Statistical analyses
Demographic, work, and disease measures were summarised descriptively, as appropriate. RUMM 2030 + software was used for Rasch analysis [42]. As all work and health measures either consisted of ordinal data, or were not normally distributed, non-parametric statistical tests were conducted using the Statistical Package for the Social Sciences (SPSS) v26 [43].
Compliance (missing data): the number (%) of missing data items and WALS which could not be scored were identified.
Internal construct validity: The primary analytical strategy was testing the fit of the WALS for each condition to the Rasch Measurement Model to determine reliability and internal construct validity [44]. Given the requirements for fit, a hierarchical strategy was used (Supplementary Table 1). With level 1 as the priority (individual item fit), all requirements for model fit must be met. Should a Level 5 solution be unavailable (bi-factor solution on alternative items), item deletion will be considered (Level 6). If this fails then Level 7 will be used to test for a valid ordinal scale, and if this fails then Level 8 indicates no valid ordinal scale.

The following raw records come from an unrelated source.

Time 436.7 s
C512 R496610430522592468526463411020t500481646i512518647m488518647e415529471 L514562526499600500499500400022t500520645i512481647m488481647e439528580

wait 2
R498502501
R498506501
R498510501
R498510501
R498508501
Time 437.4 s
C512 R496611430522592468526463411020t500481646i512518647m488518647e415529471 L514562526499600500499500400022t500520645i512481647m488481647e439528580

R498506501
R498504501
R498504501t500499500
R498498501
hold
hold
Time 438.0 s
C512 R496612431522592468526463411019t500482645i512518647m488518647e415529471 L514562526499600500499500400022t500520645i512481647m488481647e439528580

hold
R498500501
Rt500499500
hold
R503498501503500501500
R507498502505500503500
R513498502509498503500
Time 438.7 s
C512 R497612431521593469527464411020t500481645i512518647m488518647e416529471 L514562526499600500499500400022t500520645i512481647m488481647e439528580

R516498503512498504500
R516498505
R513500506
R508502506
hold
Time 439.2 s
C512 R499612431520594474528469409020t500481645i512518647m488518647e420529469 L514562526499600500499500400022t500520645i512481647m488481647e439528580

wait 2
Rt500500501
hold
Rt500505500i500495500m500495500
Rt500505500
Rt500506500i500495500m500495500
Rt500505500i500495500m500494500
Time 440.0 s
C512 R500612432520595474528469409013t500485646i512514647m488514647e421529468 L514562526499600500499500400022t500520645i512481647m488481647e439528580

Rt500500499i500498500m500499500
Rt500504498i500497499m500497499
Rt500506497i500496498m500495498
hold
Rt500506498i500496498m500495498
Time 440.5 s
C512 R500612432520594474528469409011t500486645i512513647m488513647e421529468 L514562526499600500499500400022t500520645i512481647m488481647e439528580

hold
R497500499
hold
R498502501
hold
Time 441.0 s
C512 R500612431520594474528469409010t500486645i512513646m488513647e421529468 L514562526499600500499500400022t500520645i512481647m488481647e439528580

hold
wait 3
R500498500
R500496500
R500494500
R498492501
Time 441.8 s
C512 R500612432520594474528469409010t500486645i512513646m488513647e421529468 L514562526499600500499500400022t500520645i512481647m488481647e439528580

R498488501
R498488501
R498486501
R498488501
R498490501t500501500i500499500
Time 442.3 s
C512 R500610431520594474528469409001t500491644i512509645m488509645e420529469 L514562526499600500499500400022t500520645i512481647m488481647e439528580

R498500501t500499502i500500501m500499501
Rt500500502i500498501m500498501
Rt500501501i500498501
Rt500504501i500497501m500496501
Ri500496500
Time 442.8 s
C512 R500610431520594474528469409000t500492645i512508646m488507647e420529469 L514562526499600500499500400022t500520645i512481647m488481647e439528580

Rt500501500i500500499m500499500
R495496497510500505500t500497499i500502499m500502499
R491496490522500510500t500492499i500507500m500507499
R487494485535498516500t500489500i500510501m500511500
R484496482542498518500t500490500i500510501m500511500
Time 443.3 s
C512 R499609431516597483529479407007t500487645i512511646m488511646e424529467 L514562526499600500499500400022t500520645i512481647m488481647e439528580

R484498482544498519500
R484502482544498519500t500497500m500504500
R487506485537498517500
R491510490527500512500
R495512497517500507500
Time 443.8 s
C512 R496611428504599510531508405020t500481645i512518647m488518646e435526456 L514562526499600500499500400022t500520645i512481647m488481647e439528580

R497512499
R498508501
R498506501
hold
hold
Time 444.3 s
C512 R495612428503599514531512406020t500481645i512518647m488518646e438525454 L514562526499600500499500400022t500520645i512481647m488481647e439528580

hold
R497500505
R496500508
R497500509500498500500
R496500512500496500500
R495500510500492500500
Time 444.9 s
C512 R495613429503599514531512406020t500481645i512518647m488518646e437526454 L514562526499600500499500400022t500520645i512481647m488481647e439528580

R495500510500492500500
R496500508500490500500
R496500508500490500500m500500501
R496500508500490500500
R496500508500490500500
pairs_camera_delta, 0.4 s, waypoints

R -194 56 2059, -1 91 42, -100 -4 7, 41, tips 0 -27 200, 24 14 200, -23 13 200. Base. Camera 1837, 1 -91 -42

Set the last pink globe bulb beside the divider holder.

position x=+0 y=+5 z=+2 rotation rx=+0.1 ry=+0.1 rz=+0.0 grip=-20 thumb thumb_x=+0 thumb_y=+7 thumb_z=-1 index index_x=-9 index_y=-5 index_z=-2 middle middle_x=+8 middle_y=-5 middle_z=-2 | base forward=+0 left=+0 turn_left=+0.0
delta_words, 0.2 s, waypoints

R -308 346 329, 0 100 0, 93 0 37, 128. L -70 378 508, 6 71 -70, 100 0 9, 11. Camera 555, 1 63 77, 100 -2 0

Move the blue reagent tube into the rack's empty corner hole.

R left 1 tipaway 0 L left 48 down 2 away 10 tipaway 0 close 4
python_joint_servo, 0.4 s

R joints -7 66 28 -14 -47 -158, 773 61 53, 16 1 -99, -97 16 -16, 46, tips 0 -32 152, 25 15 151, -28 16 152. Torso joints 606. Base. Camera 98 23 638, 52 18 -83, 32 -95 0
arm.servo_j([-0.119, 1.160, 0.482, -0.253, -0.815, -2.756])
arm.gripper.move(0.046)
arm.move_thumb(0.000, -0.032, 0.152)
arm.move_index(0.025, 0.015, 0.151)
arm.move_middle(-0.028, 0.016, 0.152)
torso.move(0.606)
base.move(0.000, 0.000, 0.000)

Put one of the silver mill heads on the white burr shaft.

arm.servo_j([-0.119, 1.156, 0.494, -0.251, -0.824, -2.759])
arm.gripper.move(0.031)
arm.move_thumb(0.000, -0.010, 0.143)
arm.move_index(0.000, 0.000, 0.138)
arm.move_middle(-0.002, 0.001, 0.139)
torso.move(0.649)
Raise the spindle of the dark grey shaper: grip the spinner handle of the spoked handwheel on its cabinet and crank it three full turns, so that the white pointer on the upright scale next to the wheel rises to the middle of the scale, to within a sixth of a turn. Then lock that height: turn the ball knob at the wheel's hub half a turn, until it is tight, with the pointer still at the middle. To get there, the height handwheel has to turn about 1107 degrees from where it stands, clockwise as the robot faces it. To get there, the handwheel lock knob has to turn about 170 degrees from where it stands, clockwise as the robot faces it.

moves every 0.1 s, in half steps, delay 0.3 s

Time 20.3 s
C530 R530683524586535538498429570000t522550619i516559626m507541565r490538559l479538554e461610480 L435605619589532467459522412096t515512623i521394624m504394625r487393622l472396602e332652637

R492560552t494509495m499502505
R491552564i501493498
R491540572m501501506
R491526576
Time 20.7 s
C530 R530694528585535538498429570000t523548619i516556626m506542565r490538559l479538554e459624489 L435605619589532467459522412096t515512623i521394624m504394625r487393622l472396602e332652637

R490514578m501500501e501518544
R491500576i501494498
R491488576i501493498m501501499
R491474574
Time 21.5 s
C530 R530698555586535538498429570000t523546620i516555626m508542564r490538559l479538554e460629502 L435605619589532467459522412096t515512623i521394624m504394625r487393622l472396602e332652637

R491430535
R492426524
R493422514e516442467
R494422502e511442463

Details of the Rasch analysis undertaken are in Supplementary File 2 and described elsewhere [45].
Construct (concurrent) validity: was assessed using Spearman’s correlations with work and health measures. Correlations were deemed: 0.8-1 = very strong; 0.6–0.79 = strong; 0.4–0.59 = moderate; 0.20–0.39 = weak; and 0-0.19 = very weak [46]. We hypothesised that, in the four condition groups, there would be: moderate to strong correlations between the WALS and scores for the three work measures: WLQ-25 (Percentage Productivity Loss and Summed scores), WIS (RA- and AS-WIS) and WPAI; and moderate correlations with severity of perceived health status, and condition-specific symptoms and physical function scales.
Discriminant validity: was assessed using Kruskal-Wallis tests to evaluate differences in perceived health status between participants reporting very poor/poor; fair; good/very good health status. A p-value of p ≤ 0.05 was considered significant.
Internal consistency: was assessed using Cronbach’s alpha. Results of ≥ 0.8 were deemed good to excellent: ≥ 0.9 is consistent with individual use; and > 0.7 with group-level use [46].
Test-retest reliability was assessed in those reporting their health was “the same” at T2, using Spearman’s correlations and ICC (2,1): two-way random consistency, average measures model. An ICC ≥ 0.75 was considered excellent and 0.5–0.74 moderate [47]. Reliability of individual WALS items was calculated using linear weighted kappa, with levels of agreement as < 0.20 = poor; 0.21–0.40 = fair; 0.41–0.60 = moderate; 0.61–0.80 = good; 0.81-1.00 = very good [46].
Sensitivity to change: was assessed by calculating Standard Error of Measurement (SEM) and the Minimal Detectable Change95 (MDC95) scores, i.e. a statistical estimate of the smallest detectable change corresponding to change in ability [47, 48]. The formulae used were: SEM = s√(1 – r), where s = the mean plus standard deviation (SD) of T1 and T2 difference, r = the reliability coefficient for the test, i.e. Pearson’s correlation co-efficient between T1 and T2 values. Thereafter the MDC95 was calculated using the formula: MDC95 = SEM × √2 × 1.96 [48].
Floor and ceiling effects: were considered present if > 15% of participants achieved either the lowest or highest scores in the WALS [50].